Sistem UTM dengan system koordinat WGS 84 sering digunakan pada pemetaan wilayah Indonesia. UTM menggunakan silinder yang membungkus ellipsoid dengan kedudukan sumbu silindernya tegak lurus sumbu tegak ellipsoid (sumbu perputaran bumi) sehingga garis singgung ellipsoid dan silinder merupakan garis yang berhimpit dengan garis bujur pada ellipsoid. Pada system proyeksi UTM didefinisikan posisi horizontal dua dimensi (x,y) menggunakan proyeksi silinder, transversal, dan conform yang memotong bumi pada dua meridian standart. Seluruh permukaan bumi dibagi atas 60 bagian yang disebut dengan UTM zone. Setiap zone dibatasi oleh dua meridian sebesar 6° dan memiliki meridian tengah sendiri.
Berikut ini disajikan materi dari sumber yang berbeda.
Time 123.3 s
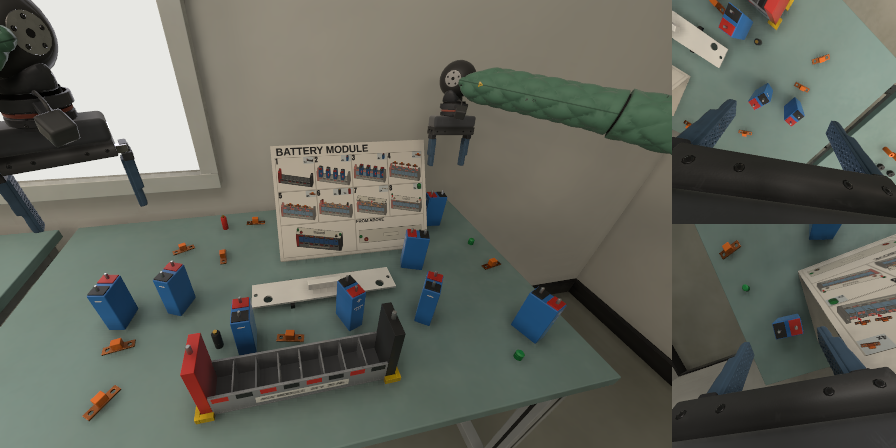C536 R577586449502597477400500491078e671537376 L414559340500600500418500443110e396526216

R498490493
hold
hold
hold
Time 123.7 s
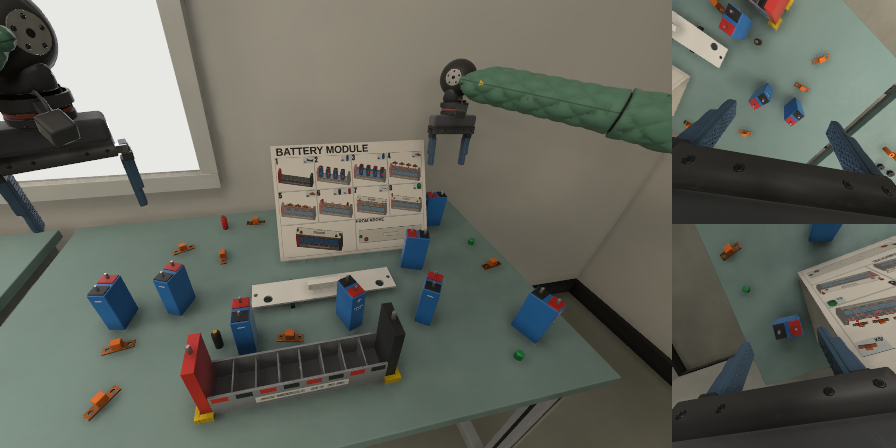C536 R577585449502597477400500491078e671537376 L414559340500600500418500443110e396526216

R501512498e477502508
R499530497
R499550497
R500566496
Setiap zone UTM memiliki system koordinat sendiri dengan titik nol pada perpotongan antara meridian sentralnya dengan ekuator. Untuk menghindari koordinat negative, meridian tengah diberi nilai awal absis (x) 500.000 meter. Untuk zone yang terletak dibagian selatan ekuator (LS), juga untuk menghindari koordinat negative ekuator diberi nilai awal ordinat (y) 10.000.000 meter. Sedangkan untuk zone yang terletak dibagian utara ekuator, ekuator tetap memiliki nilai ordinat 0 meter. Untuk wilayah Indonesia terbagi atas sembilan zone UTM, dimulai dari meridian 90° BT sampai dengan 144° BT dengan batas pararel (lintang) 11° LS hingga 6° LU. Dengan demikian wilayah Indonesia dimulai dari zone 46 (meridian sentral 93° BT) hingga zone 54 (meridian sentral 141° BT).